Hi AnnSophie!
Die letzten Woche hatte ich so viel zu tun, dass ich leider keinen Kopf für das Strömforum hatte. Daher kommt meine Antwort erst jetzt.
Hehe, dito. Bin auch Firefox-verhaftet.

Ah ok. Ich war auch mal kurz Mediengestalterin.
Mich haben dann leider extreme Rückenschmerzen (psychosomatisch) total aus der Bahn geworfen. Es konnte mir auch keiner dabei helfen und ich habe das dann selbst in die Hand genommen. Seitdem habe ich so einiges in mir / an mir selbst aufgearbeitet und jetzt auch mit JSJ ein tolles Hilfsmittel an der Hand. Zusätzlich kommt gerade noch eine Hypnosetherapie dazu. Also in den letzten 2-3 Jahren hatte ich zumindest einen Minijob von zuhause aus, mehr war belastungsmäßig leider nicht drin. Den habe ich nun gekündigt, weil der neue Chef total unfähig war. Kurzum: Gerade arbeite ich gar nichts. Das Thema ist auch ein ganz rotes Tuch für mich, aber irgendwann wird sich der Knoten lösen...

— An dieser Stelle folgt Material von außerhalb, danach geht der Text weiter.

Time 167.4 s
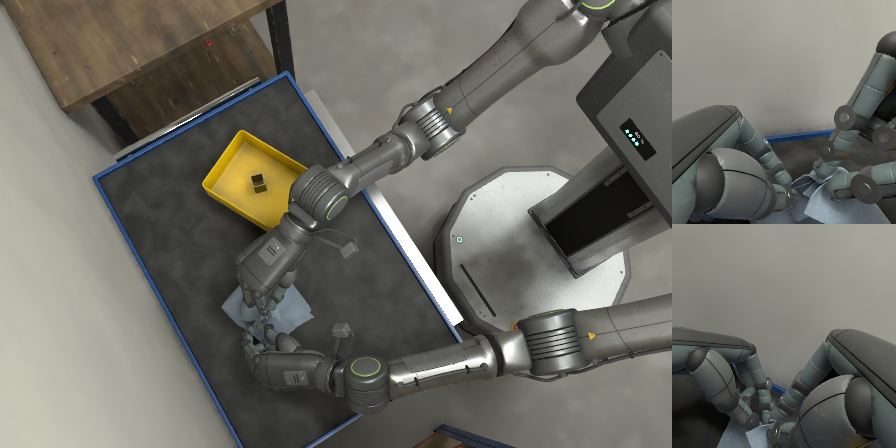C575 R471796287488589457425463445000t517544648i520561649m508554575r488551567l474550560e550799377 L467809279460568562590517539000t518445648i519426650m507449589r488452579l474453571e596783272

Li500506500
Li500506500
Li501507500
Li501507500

Hmm... als vollentwickelt würde ich mich jetzt nicht bezeichnen. Ich ziehe mich eher zurück, anstatt Systeme zu sprengen. Aber an der Komplexität konnte was dran sein.
Ja, ich verstehe, was du meinst.

Und ich spüre auch, dass mir JSJ dabei helfen kann, andere Einstellungen / Sichtweisen / Gefühle zu etwas Bestimmtem zu entwickeln und somit besser in der Welt klarzukommen.

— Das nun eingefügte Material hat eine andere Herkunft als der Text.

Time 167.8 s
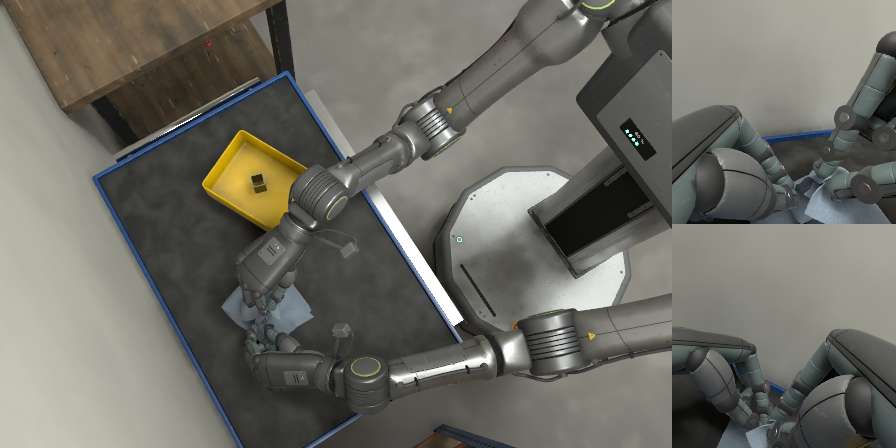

Oh, was für eine schöne Erfahrung! Ja, das stimmt (mit den Wildtieren und dem Kontakt). Kann ich total nachvollziehen.
So eine ähnliche Begegnung hatte ich mal mit einem Hund: Ein ganz weißer Schäferhund mit wunderschönen, blauen Augen... die irgendwie nicht wie Hundeaugen aussahen. Also man kennt ja z.B. von Huskys so stahlblaue Augen, aber diese waren anders – irgendwie wie Menschenaugen... ich finde dazu keine andere Beschreibung. Als wir uns in die Augen sahen, hatte ich plötzlich so ein krasses Gefühl bzw. mir war so, als würde da plötzlich ein Füllhorn (aber eher von "oben") geöffnet werden, und als würden lauter Geschichten und Informationen auf mich einströmen! Ich konnte nichts davon "verstehen" oder rational aufnehmen und behalten, aber es waren Geschichten und Informationen – zumindest das weiß ich ganz sicher.

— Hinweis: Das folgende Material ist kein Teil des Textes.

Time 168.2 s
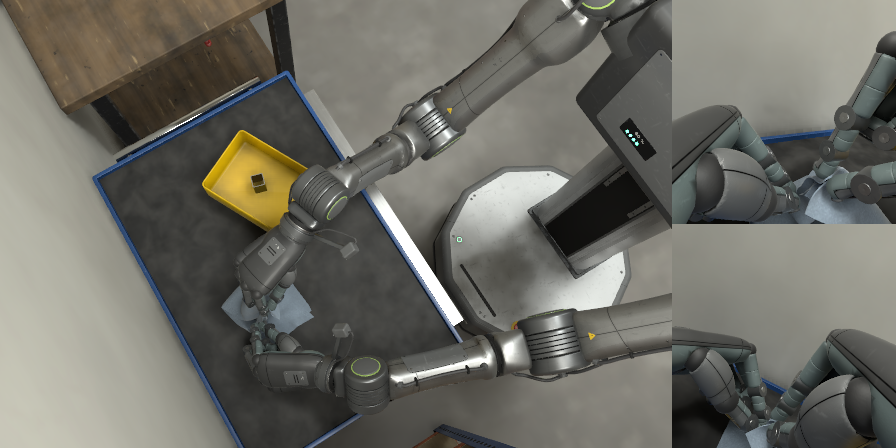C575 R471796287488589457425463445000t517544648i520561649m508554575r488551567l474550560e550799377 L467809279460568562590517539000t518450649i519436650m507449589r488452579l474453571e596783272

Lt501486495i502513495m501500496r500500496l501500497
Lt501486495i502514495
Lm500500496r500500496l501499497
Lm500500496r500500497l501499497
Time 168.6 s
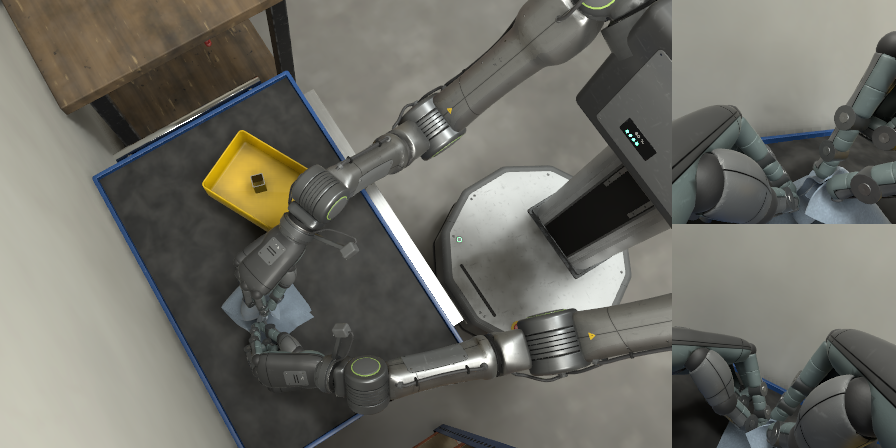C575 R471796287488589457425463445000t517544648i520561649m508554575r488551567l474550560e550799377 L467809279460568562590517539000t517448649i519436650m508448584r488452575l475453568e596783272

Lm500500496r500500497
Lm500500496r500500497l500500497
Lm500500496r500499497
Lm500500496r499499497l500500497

Das war eine wahnsinnig tolle Erfahrung und in dem Moment habe ich mich auch gar nicht getraut, mich zu bewegen, um den Hund nicht zu erschrecken/vertreiben und den Moment nicht zu zerstören. Ich war quasi wie erstarrt. Bevor ich es blicken konnte, war der Hund samt Frauchen auch wieder weg und ich hab ihn nie wieder getroffen, aber hin und wieder denke ich noch dran.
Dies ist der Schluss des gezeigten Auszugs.